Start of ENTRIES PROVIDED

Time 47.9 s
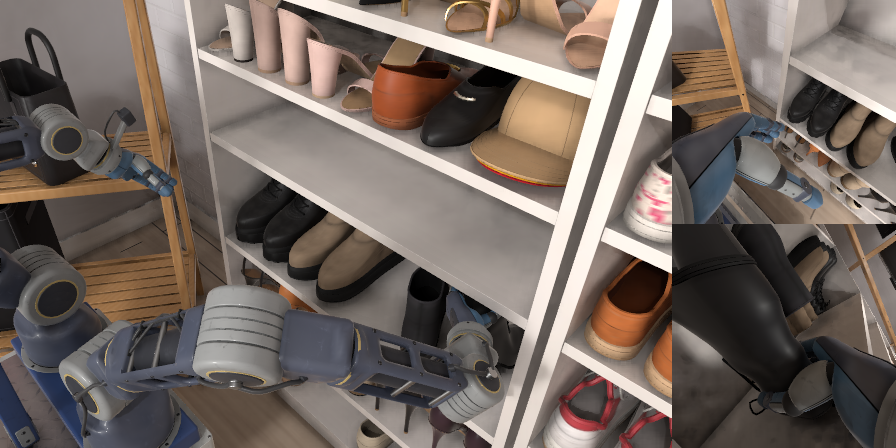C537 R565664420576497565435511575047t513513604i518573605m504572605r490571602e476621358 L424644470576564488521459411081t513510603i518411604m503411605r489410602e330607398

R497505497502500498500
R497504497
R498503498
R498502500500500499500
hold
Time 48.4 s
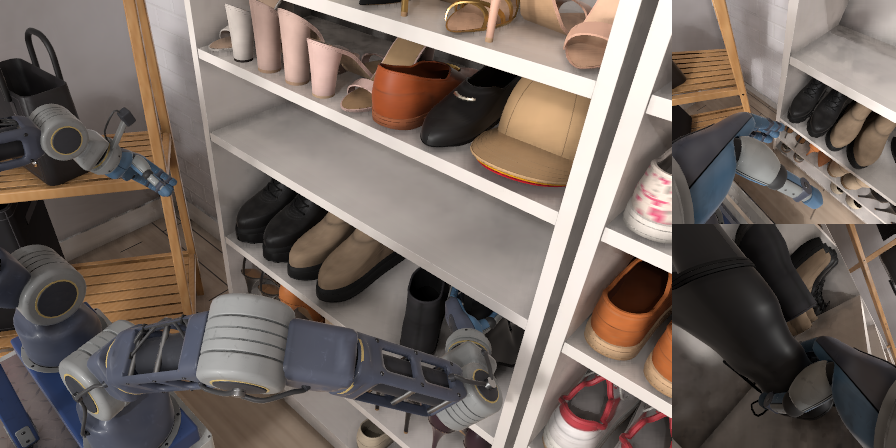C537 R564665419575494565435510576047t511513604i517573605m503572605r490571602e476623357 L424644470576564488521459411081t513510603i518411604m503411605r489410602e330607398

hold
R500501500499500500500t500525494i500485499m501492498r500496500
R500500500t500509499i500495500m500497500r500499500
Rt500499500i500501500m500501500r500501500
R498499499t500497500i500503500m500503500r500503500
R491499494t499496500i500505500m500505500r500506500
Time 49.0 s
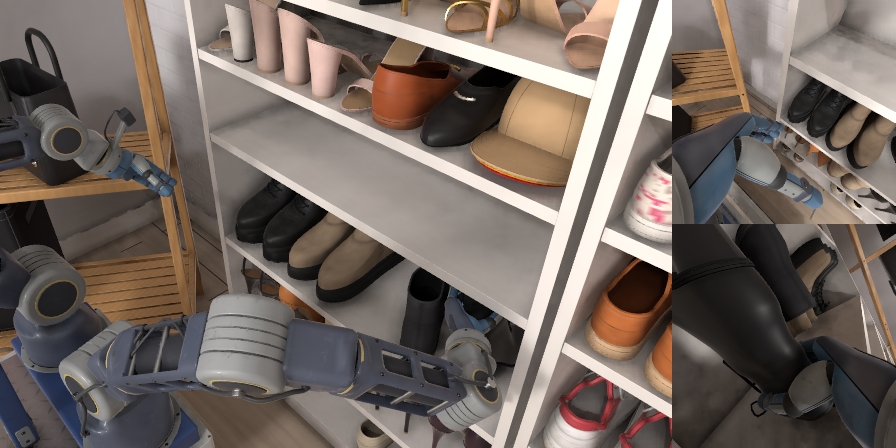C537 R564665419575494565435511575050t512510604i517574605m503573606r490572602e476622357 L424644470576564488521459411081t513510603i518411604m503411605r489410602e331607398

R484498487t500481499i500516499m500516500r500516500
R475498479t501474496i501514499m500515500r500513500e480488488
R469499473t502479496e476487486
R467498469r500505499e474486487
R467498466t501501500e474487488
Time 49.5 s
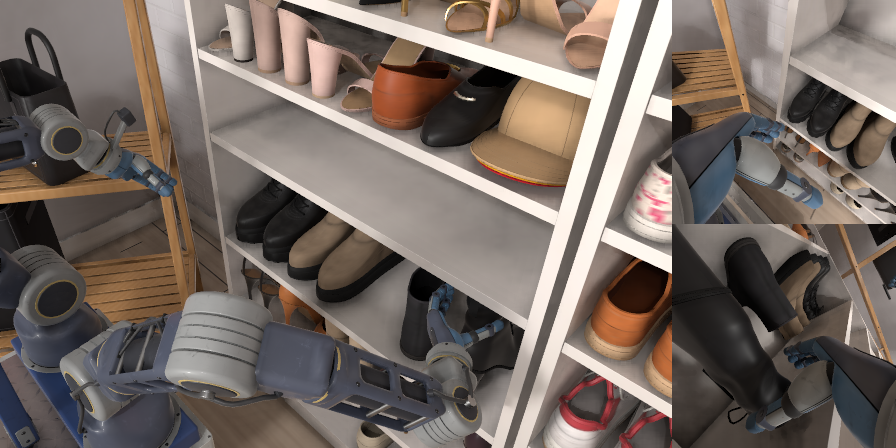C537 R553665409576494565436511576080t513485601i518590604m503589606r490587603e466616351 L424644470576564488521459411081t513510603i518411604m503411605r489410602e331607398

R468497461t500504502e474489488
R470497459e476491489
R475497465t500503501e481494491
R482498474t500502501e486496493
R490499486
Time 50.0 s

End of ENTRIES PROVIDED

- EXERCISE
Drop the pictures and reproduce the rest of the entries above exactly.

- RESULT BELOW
Time 47.9 s
C537 R565664420576497565435511575047t513513604i518573605m504572605r490571602e476621358 L424644470576564488521459411081t513510603i518411604m503411605r489410602e330607398

R497505497502500498500
R497504497
R498503498
R498502500500500499500
hold
Time 48.4 s
C537 R564665419575494565435510576047t511513604i517573605m503572605r490571602e476623357 L424644470576564488521459411081t513510603i518411604m503411605r489410602e330607398

hold
R500501500499500500500t500525494i500485499m501492498r500496500
R500500500t500509499i500495500m500497500r500499500
Rt500499500i500501500m500501500r500501500
R498499499t500497500i500503500m500503500r500503500
R491499494t499496500i500505500m500505500r500506500
Time 49.0 s
C537 R564665419575494565435511575050t512510604i517574605m503573606r490572602e476622357 L424644470576564488521459411081t513510603i518411604m503411605r489410602e331607398

R484498487t500481499i500516499m500516500r500516500
R475498479t501474496i501514499m500515500r500513500e480488488
R469499473t502479496e476487486
R467498469r500505499e474486487
R467498466t501501500e474487488
Time 49.5 s
C537 R553665409576494565436511576080t513485601i518590604m503589606r490587603e466616351 L424644470576564488521459411081t513510603i518411604m503411605r489410602e331607398

R468497461t500504502e474489488
R470497459e476491489
R475497465t500503501e481494491
R482498474t500502501e486496493
R490499486
Time 50.0 s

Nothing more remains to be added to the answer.